The cavitation phenomenon of centrifugal pumps will seriously affect the hydraulic performance of the pump, especially the use of higher speed semi-open impeller high-speed miniature pumps, the impact of its tip clearance on the cavitation performance of the impeller is more significant, and is the main problem faced by its current research and application. The high-speed miniature semi-open impeller centrifugal pump applied to the thermal management system of airborne equipments is taken as the research object, and its full-flow field cavitation simulation is carried out. Using a combination of numerical simulation and experimental study, the cavitation performance of the centrifugal pump is investigated under different inlet cavitation margins and different tip clearance ratios (0.05, 0.08, 0.11 and 0.14).
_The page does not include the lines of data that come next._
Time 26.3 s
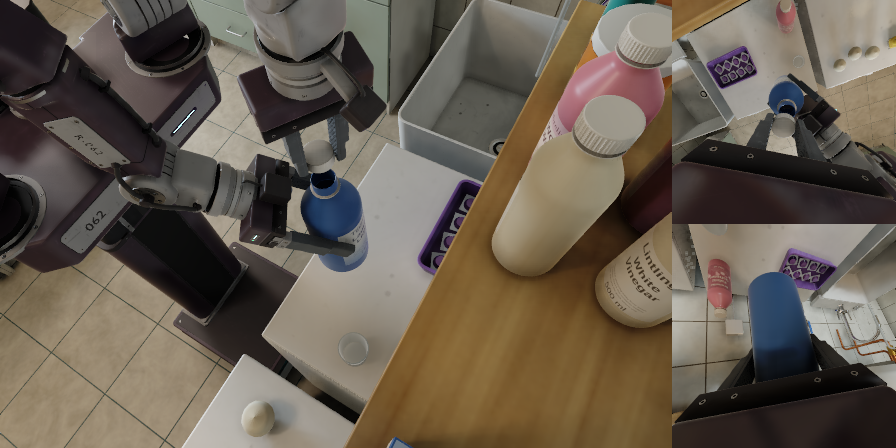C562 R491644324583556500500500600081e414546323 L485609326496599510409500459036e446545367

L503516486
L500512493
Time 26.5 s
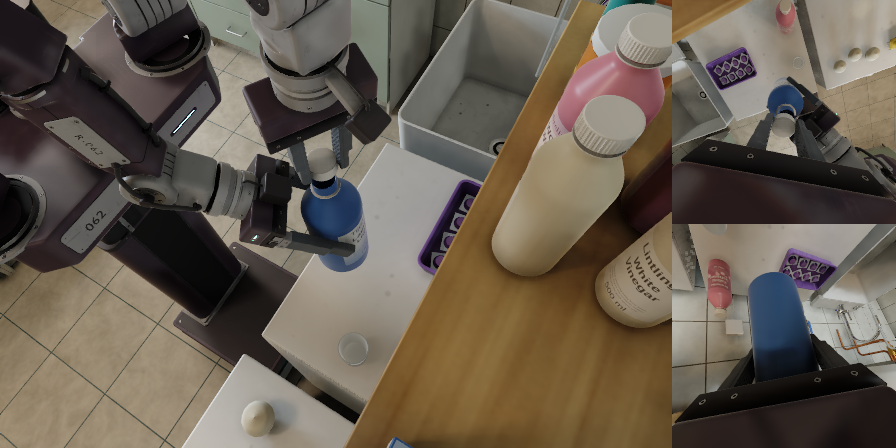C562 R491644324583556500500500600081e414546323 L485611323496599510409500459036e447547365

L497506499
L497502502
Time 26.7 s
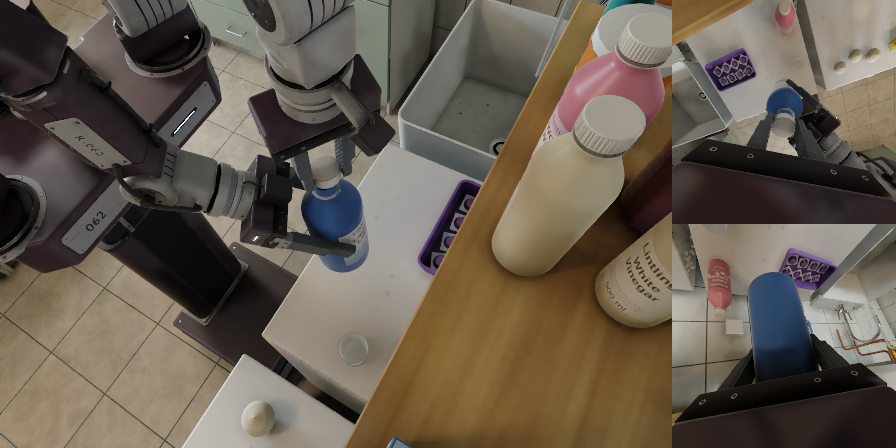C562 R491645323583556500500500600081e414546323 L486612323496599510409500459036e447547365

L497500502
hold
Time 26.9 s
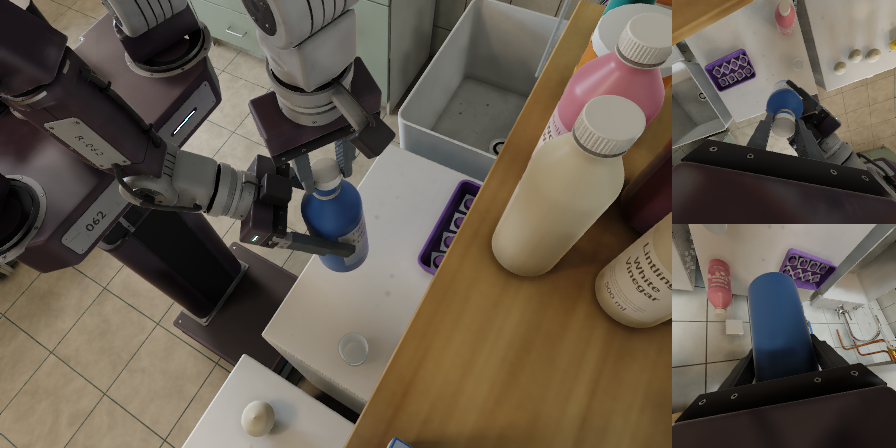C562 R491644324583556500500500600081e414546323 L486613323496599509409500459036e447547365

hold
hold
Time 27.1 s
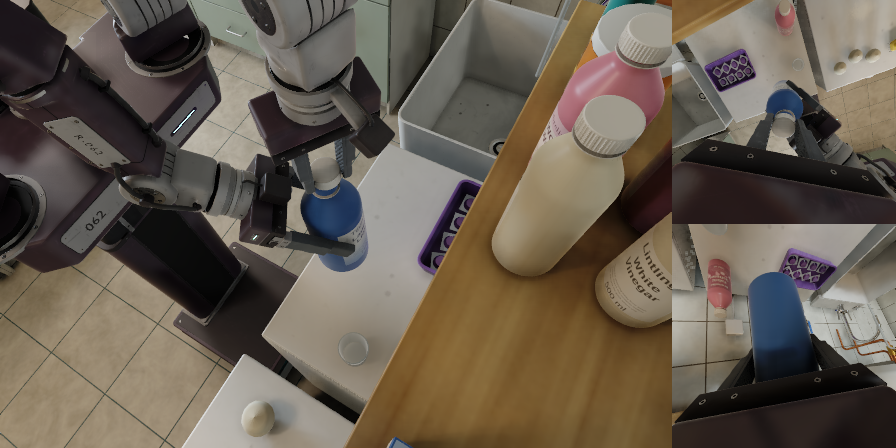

The results show that: the effective cavitation margin of the experimental pump increases with the increase of flow rate; the necessary cavitation margin of the pump decreases by 0.10 m for every 0.1 mm increase in the tip clearance, when the tip clearance ratio is increased by 0.03, resulting in a decrease in the anti-cavitation performance of the pump. Under different tip clearance, the smaller the tip clearance is the smaller the tip leakage flow can be obtained,the possibility of leakage vortex is reduced, improving the anti-cavitation performance of the pump.